Cloud SQL Instance Creation

# Create a MySQL instance with HA
gcloud sql instances create my-instance \
  --database-version=MYSQL_8_0 \
  --tier=db-n1-standard-4 \
  --region=us-central1 \
  --availability-type=REGIONAL \
  --backup-start-time=02:00 \
  --enable-bin-log

# Create a database
gcloud sql databases create mydb --instance=my-instance

# Create a user
gcloud sql users create myuser --instance=my-instance --password=SECRET

Cloud SQL editions: Enterprise (default for older MySQL) and Enterprise Plus (default for MySQL 8.4+; adds data cache, near-zero-downtime maintenance).

Networking: Public IP (requires authorized networks) or Private IP (requires VPC private services access). Private IP is recommended for production.

Exam trap: Cloud SQL REGIONAL availability type means HA with a standby in a different zone. ZONAL means single-zone with no automatic failover. If a question asks about database HA, the answer involves --availability-type=REGIONAL.

AlloyDB

AlloyDB is a fully managed, PostgreSQL-compatible database designed for demanding workloads. Key exam-relevant facts:

  • PostgreSQL-compatible: Supports PostgreSQL wire protocol and most extensions
  • HA: Primary instance plus read pool instances; automatic failover
  • Columnar engine: Accelerates analytical queries without separate data warehouse
  • AI integration: Built-in vector search and ML model serving
  • Pricing: Separate compute and storage billing, like Spanner

Loading Data

The exam tests multiple data-loading methods:

Method Use Case Example
gcloud sql import Load SQL dump or CSV into Cloud SQL gcloud sql import sql my-instance gs://bucket/dump.sql --database=mydb
bq load Load data into BigQuery bq load --source_format=CSV dataset.table gs://bucket/data.csv
gsutil cp Upload files to Cloud Storage gsutil cp local-file.csv gs://my-bucket/
Storage Transfer Service Scheduled/recurring transfers from S3, HTTP, other buckets Console or API
Transfer Appliance Petabyte-scale offline transfer Physical device shipped to your location
BigQuery streaming Real-time row inserts bq insert or Pub/Sub -> Dataflow -> BigQuery
Dataflow ETL pipeline (batch or streaming) Apache Beam pipeline deployed to Dataflow

Exam trap: For importing a SQL dump into Cloud SQL, the file must be in Cloud Storage first -- you cannot import directly from a local machine via gcloud. The pattern is: upload to GCS, then gcloud sql import.
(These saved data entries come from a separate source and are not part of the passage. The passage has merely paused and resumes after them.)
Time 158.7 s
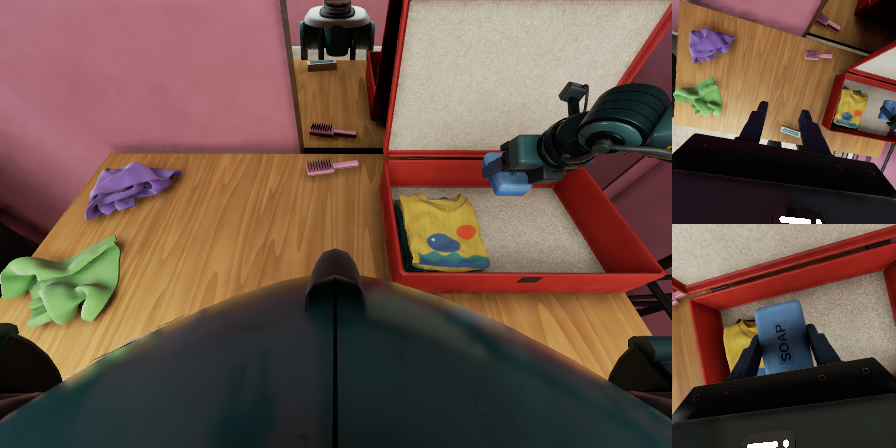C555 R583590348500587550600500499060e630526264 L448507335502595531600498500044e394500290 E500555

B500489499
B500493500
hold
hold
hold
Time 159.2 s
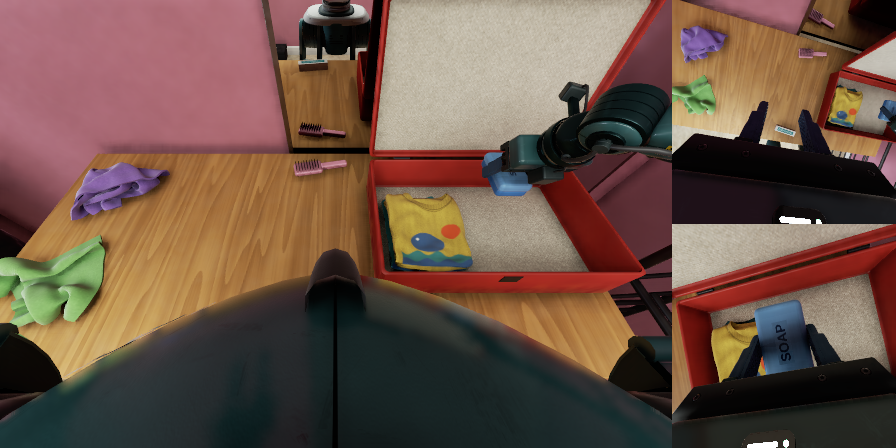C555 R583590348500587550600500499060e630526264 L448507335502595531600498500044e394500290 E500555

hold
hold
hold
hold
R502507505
3.5 Deploying and Implementing Networking Resources

VPC Networks

A VPC network is a global resource that provides networking for Compute Engine, GKE, and other services. VPC networks contain subnets (regional resources) and are isolated by default.

Auto Mode vs. Custom Mode:

Feature Auto Mode Custom Mode
Subnet creation One per region, automatic Manual only
IP range Predefined within 10.128.0.0/9 User-defined
New regions Subnet auto-created Must add manually
IPv6 support No Yes
Conversion Can convert to custom (one-way) Cannot revert to auto
Use case Quick prototyping, simple setups Production (recommended)
# Create a custom-mode VPC
gcloud compute networks create my-vpc --subnet-mode=custom

# Create a subnet
gcloud compute networks subnets create my-subnet \
  --network=my-vpc \
  --region=us-central1 \
  --range=10.0.1.0/24

Default network: Every new project gets an auto-mode VPC named default with pre-populated firewall rules. Disable with organization policy compute.skipDefaultNetworkCreation.
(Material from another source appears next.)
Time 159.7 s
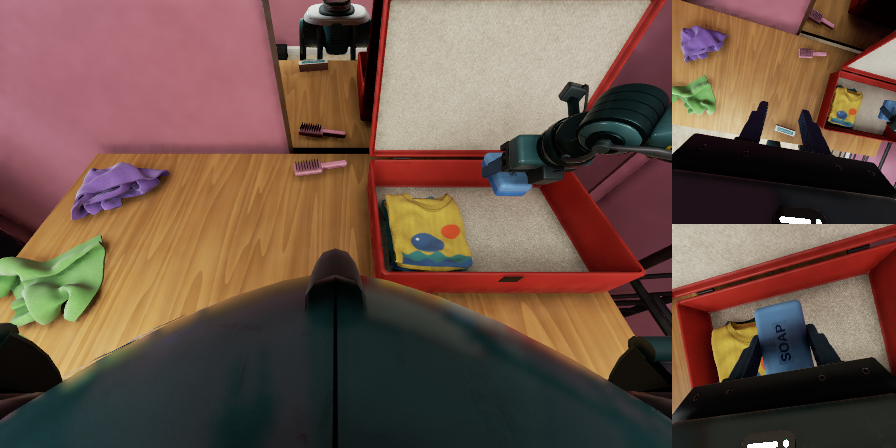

Implied firewall rules (cannot be deleted):

Rule Direction Action Priority
Implied deny ingress Ingress Deny all 65535 (lowest)
Implied allow egress Egress Allow all 65535 (lowest)

These are always present. The default network adds permissive rules on top (e.g., default-allow-internal, default-allow-ssh, default-allow-rdp, default-allow-icmp).

Key VPC concepts:

  • Subnets are regional (not zonal), but VPC networks and firewall rules are global
  • Four reserved IPs per primary subnet range (network, gateway, two Google-reserved)
  • Private Google Access: Allows VMs without external IPs to reach Google APIs. Enable per-subnet.
  • VPC Flow Logs: Capture network flow data for monitoring and forensics. Enable per-subnet.

Exam trap: Auto-mode VPCs cannot support IPv6 subnets. If a question requires dual-stack or IPv6 networking, the answer must involve a custom-mode VPC.

Shared VPC

Shared VPC allows an organization to centralize network management in a host project while allowing service projects to use its subnets.

Key terminology:

Term Definition
Host project Contains the Shared VPC network and subnets
Service project Attached to a host project; creates resources in shared subnets
Shared VPC Admin Enables host projects and attaches service projects (requires compute.xpnAdmin and resourcemanager.projectIamAdmin)
Service Project Admin Creates resources in shared subnets (requires compute.networkUser on host project or specific subnets)

Constraints:

  • A project cannot be both host and service project simultaneously
  • Each service project attaches to exactly one host project
  • Multiple host projects can exist within an organization
  • Permission can be granted at project level (all subnets) or subnet level (specific subnets only)
  • Billing goes to the service project where resources reside

Shared VPC vs. VPC Peering:

Feature Shared VPC VPC Peering
Model Centralized (host/service hierarchy) Peer-to-peer (no hierarchy)
Organization Requires same organization Can cross organizations
Administration Central network admin team Each project manages its own network
Subnet sharing Service projects use host subnets Each VPC keeps its own subnets
Use case Enterprise multi-team centralized networking Cross-organization or independent team connectivity

Exam trap: Shared VPC requires an organization. If the question describes projects without an organization, Shared VPC is not possible -- use VPC Peering instead.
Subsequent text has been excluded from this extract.